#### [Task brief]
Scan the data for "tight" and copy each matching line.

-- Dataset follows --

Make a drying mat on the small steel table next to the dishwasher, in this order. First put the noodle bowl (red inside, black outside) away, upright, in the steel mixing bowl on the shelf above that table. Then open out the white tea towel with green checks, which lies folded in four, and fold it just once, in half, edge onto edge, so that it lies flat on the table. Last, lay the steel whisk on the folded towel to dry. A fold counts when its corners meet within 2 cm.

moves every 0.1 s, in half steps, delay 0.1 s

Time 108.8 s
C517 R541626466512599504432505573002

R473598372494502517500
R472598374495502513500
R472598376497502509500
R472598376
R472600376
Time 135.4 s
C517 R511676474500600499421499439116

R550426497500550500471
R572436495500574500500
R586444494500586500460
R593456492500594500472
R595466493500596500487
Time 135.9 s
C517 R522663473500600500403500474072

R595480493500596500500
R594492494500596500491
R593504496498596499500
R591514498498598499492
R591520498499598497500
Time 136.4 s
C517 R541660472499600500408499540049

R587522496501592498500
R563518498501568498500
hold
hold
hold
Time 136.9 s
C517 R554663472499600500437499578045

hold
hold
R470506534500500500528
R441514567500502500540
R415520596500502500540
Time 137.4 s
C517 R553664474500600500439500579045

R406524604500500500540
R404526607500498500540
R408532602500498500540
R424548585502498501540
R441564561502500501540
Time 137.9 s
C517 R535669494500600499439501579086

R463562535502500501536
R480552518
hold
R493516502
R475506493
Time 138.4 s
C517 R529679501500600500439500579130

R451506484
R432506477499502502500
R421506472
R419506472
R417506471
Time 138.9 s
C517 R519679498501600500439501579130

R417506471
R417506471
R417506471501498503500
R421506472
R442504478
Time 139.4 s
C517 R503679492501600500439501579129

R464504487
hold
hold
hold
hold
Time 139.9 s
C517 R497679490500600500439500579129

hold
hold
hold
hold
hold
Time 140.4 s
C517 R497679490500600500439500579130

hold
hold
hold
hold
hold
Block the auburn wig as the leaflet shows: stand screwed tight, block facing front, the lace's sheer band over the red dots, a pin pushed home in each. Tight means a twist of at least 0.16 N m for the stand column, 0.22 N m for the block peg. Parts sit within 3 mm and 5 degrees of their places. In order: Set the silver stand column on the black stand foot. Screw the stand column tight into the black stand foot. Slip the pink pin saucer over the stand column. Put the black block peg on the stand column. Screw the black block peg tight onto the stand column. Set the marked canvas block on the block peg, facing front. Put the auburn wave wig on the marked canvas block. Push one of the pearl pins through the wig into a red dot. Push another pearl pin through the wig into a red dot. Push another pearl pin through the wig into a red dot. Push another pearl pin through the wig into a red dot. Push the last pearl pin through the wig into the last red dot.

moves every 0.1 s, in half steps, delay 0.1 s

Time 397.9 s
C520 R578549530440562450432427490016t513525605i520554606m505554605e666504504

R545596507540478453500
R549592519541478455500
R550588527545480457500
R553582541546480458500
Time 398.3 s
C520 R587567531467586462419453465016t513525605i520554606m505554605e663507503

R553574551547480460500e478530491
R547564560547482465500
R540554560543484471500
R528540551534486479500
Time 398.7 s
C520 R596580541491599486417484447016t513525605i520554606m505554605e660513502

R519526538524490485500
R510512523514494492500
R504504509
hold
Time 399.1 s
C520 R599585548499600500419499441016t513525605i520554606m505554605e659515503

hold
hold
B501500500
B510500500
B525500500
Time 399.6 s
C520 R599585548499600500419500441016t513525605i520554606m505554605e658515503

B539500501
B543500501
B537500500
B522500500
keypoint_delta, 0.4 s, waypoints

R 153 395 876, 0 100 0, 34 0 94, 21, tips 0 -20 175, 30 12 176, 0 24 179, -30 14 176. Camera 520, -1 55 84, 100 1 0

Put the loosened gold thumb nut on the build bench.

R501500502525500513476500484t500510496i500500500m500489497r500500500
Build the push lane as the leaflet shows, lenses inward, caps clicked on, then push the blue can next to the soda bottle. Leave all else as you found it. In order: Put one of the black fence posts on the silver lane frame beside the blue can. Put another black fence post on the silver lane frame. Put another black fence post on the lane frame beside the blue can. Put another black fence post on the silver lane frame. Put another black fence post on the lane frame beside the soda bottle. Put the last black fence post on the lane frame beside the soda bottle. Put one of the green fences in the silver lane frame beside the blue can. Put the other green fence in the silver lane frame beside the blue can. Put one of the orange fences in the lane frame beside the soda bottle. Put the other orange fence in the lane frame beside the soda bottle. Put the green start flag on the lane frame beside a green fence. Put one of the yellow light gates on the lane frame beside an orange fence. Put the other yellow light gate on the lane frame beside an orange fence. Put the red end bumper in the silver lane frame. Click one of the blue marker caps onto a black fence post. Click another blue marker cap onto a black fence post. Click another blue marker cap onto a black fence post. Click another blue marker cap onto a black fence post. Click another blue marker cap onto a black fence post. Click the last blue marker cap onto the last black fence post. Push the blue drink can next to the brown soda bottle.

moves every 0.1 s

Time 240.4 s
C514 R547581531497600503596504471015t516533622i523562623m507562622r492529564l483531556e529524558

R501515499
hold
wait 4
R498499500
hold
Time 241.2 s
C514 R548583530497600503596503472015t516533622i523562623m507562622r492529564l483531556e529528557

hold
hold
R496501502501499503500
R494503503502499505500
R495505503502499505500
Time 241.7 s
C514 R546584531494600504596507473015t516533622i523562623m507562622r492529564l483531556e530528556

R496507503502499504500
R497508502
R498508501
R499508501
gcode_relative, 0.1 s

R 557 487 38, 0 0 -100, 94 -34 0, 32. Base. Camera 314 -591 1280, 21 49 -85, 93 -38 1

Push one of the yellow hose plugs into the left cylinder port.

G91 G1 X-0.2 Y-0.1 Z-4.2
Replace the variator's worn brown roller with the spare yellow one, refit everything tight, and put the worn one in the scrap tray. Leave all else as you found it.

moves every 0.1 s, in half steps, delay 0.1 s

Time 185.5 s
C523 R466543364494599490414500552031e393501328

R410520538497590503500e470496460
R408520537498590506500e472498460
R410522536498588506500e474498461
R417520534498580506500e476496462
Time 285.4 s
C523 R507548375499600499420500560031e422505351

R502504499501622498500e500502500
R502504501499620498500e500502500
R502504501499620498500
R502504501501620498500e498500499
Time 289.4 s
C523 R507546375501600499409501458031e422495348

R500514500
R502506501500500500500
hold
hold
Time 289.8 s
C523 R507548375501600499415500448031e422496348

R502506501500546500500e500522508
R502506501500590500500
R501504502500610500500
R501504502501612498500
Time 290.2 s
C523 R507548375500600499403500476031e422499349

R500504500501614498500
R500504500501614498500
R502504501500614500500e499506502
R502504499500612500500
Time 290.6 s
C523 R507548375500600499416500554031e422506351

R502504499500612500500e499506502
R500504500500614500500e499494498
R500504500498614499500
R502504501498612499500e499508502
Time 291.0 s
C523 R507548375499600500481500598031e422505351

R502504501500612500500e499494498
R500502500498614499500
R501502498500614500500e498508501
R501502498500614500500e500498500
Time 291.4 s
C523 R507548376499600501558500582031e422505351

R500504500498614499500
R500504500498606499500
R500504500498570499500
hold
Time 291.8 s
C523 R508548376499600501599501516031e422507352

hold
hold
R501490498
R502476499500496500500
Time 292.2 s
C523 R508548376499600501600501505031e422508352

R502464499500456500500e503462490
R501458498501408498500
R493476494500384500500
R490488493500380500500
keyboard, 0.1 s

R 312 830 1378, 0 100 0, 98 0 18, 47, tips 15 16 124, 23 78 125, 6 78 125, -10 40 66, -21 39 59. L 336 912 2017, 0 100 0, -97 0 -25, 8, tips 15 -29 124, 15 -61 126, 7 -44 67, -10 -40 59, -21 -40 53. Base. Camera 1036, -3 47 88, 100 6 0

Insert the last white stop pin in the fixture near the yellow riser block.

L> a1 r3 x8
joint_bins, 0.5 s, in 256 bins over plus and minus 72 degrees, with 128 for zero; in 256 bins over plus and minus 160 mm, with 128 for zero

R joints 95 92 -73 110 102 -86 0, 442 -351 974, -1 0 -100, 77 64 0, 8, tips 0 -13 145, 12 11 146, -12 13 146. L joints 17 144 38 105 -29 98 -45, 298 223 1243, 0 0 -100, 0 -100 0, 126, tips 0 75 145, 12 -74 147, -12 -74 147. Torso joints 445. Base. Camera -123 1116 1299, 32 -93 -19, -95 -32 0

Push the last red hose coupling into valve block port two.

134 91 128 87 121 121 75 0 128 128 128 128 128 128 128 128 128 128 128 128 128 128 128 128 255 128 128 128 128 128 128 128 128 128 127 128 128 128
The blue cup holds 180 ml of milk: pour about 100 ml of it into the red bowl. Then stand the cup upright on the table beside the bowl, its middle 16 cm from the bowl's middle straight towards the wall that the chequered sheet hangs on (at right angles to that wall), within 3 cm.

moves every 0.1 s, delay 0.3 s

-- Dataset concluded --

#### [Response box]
Block the auburn wig as the leaflet shows: stand screwed tight, block facing front, the lace's sheer band over the red dots, a pin pushed home in each. Tight means a twist of at least 0.16 N m for the stand column, 0.22 N m for the block peg. Parts sit within 3 mm and 5 degrees of their places. In order: Set the silver stand column on the black stand foot. Screw the stand column tight into the black stand foot. Slip the pink pin saucer over the stand column. Put the black block peg on the stand column. Screw the black block peg tight onto the stand column. Set the marked canvas block on the block peg, facing front. Put the auburn wave wig on the marked canvas block. Push one of the pearl pins through the wig into a red dot. Push another pearl pin through the wig into a red dot. Push another pearl pin through the wig into a red dot. Push another pearl pin through the wig into a red dot. Push the last pearl pin through the wig into the last red dot.
Replace the variator's worn brown roller with the spare yellow one, refit everything tight, and put the worn one in the scrap tray. Leave all else as you found it.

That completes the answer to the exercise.